Polly Vernon
RECENTLY, THE internet got its knickers in a twist over women overusing the phrase ‘no worries if not!’, thereby undermining any attempt to demand things they truly deserve (money, work, consideration, et cetera). I took a moment to contemplate my own occasional deployment of the phrase, then concluded that when I use it, I do so not because I lack confidence as a lady (I don’t), or because I suffer from impostor syndrome (I really don’t. Far from thinking I don’t merit the status, dosh and respect bestowed upon me as a journalist, I actually think I’m wildly underestimated and deserve more)…
No. When I ‘No Worries If Not!’, I do it because I’m English. It’s not my sex that conditions me to come over all snivelling genuflecting pass-agg don’t-mind-little-old-me, every once in a while; it’s my nationality. It’s a gazillion years of the class system and a meticulously regimented queuing instinct and an inability to take the last blue maize tortilla chip from the sharing bowl that make me this way.
But the internet had no truck with my perspective, decreeing instead that No Worries If Not is definitely a feminist issue, and until women learn to quash their urge to apologise for their every want and need, we can have no hope of achieving sexual equality! The heart of the problem (the internet continued) is that, as a gender, women are pathological people pleasers.

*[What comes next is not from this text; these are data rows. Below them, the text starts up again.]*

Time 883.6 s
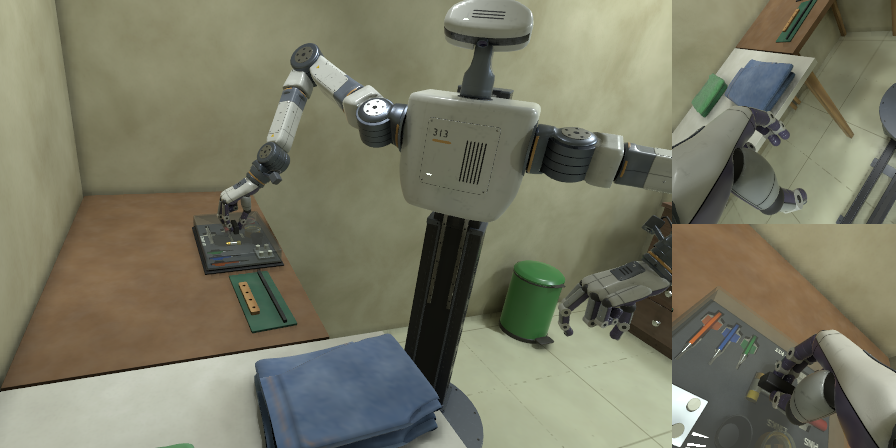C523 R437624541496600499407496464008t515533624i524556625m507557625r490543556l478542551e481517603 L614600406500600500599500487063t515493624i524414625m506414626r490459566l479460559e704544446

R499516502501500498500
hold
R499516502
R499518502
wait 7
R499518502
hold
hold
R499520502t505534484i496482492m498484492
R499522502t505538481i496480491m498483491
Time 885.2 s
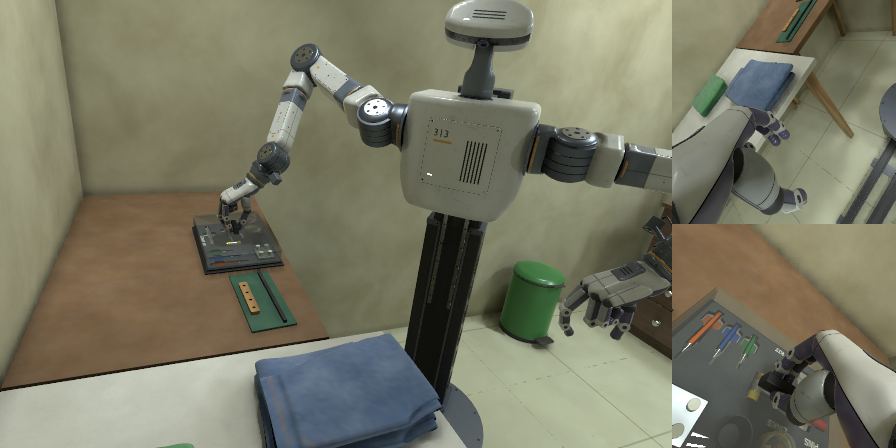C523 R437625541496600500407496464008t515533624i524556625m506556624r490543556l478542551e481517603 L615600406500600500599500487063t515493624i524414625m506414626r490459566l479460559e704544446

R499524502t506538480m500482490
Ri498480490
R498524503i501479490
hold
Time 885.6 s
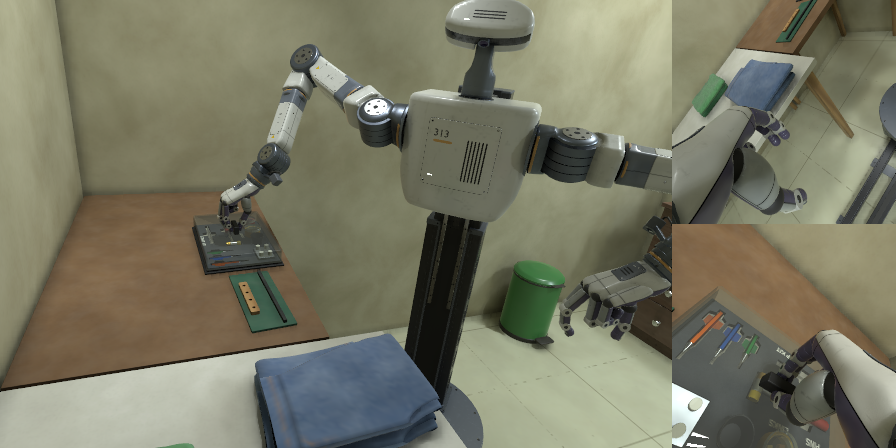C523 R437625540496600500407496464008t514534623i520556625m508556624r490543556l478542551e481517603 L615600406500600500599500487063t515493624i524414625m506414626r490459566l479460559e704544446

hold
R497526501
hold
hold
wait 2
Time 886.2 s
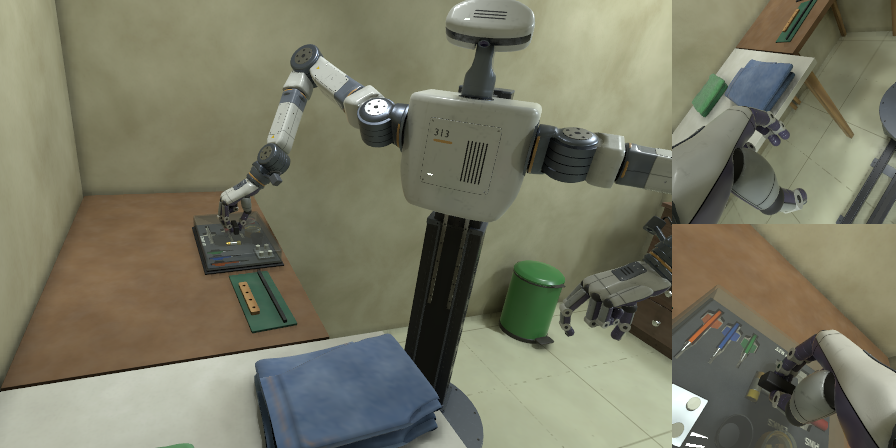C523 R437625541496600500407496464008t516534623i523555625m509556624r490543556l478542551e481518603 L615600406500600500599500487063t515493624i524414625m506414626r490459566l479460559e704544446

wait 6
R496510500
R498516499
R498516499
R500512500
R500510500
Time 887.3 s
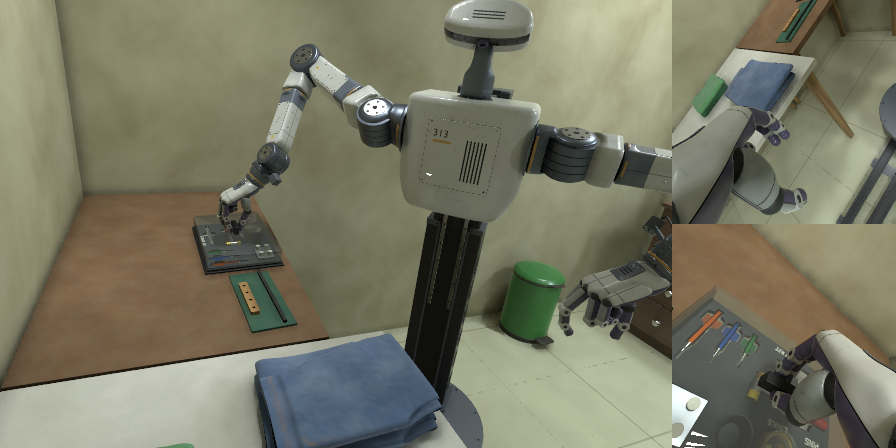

I had to stop the internet there, because I do not hold with the notion of ‘people pleasers’. I am definitely not one, and I’ve never met a self-identifying example of the breed that I liked. It is my experience that those who consider themselves people pleasers are the wider cultural equivalent of the job candidate who, during the interview process, answers the question: ‘What is your biggest fault?’ by claiming to be a perfectionist.
She who imagines herself a people pleaser truly believes she’s Just Too Nice For Her Own Good. A veritable slave to kindness! Run ragged, she is, responding to the endless, contradictory needs of everyone else, literally everyone but her poor neglected lovely nicey nice peoplepleasing self !

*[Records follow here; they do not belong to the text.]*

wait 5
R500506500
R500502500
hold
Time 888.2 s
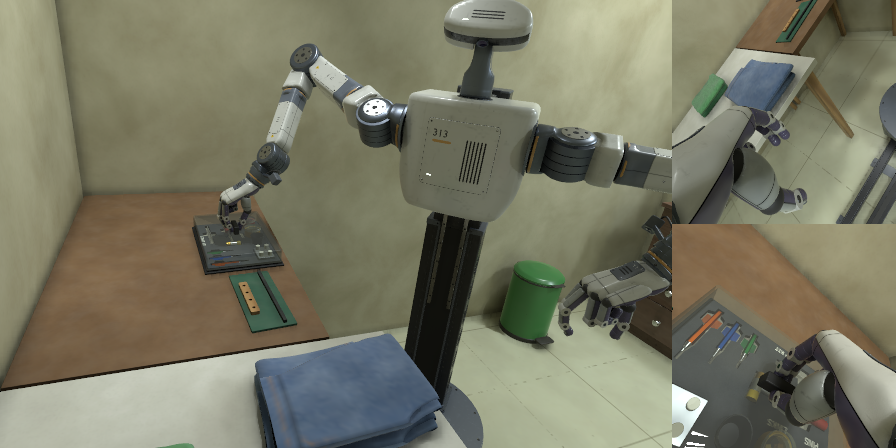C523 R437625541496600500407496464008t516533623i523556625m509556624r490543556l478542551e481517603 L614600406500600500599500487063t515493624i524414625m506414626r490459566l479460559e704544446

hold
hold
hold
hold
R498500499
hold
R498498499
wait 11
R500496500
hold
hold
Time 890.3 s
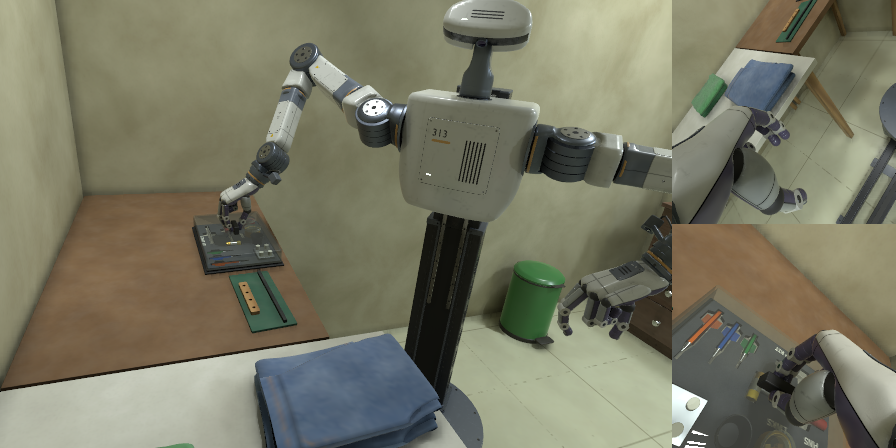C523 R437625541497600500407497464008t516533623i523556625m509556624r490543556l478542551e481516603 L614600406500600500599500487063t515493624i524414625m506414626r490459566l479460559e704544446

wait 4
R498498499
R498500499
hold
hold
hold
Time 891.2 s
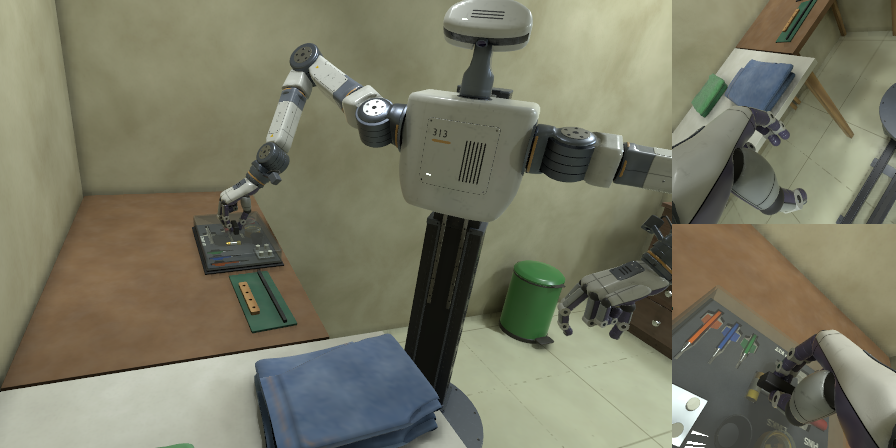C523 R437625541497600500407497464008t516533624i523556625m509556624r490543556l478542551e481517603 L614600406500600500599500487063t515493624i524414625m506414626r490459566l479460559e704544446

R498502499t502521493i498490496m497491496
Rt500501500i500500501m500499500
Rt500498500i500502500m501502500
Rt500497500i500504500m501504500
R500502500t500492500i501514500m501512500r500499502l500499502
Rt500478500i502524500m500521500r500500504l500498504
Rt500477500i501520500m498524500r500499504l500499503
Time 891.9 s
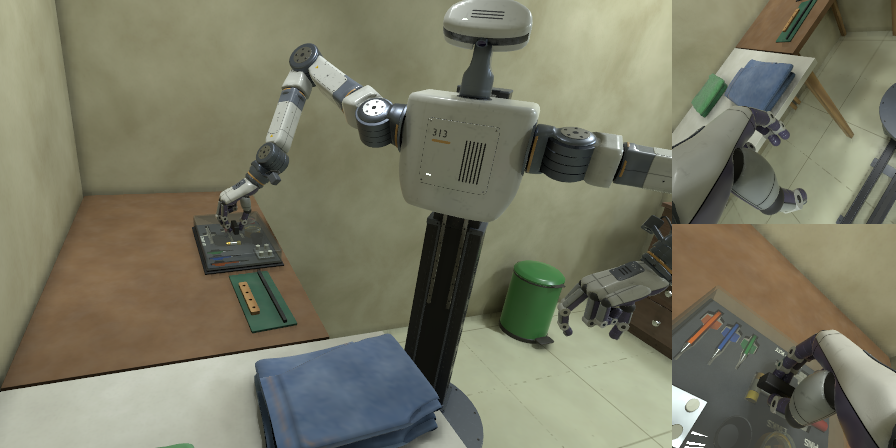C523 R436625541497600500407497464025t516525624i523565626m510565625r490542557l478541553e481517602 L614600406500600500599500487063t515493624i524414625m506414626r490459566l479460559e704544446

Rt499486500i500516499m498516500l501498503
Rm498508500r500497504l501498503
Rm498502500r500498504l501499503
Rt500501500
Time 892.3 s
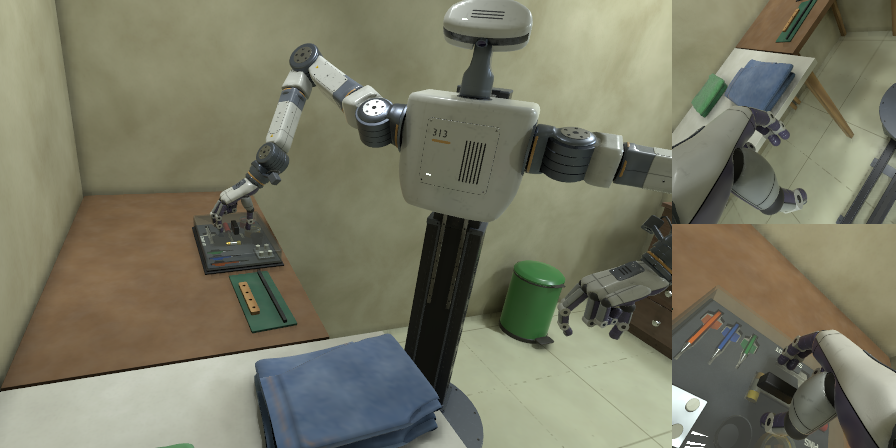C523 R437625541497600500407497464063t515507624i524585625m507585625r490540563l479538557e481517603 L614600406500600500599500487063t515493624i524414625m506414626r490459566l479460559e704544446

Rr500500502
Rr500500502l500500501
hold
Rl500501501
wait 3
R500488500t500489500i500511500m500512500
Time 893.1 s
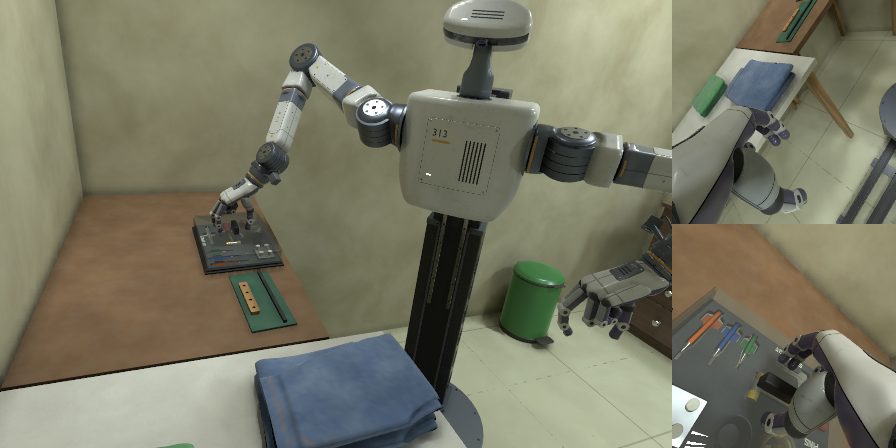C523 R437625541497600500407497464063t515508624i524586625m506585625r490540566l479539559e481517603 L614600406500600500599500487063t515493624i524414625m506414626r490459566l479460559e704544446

Now, quite apart from the fact that anyone this invested in the myth of their own selfless exhaustive sweetness is blatantly lying (to themselves, and by extension, you), it’s important to remember that people pleasers stand for nothing, and no one. Their loyalties, views, schedules and perspectives morph to suit those of whoever they’re attempting to people-please next. They’d rather dodge confrontation and be liked, than risk defending a genuine opinion or a genuine friendship, so they don’t bother having any. They’re snakes in meek, martyred, hard-done-by lil’ lambs’ clothing, and they must be stopped! So very many worries if not.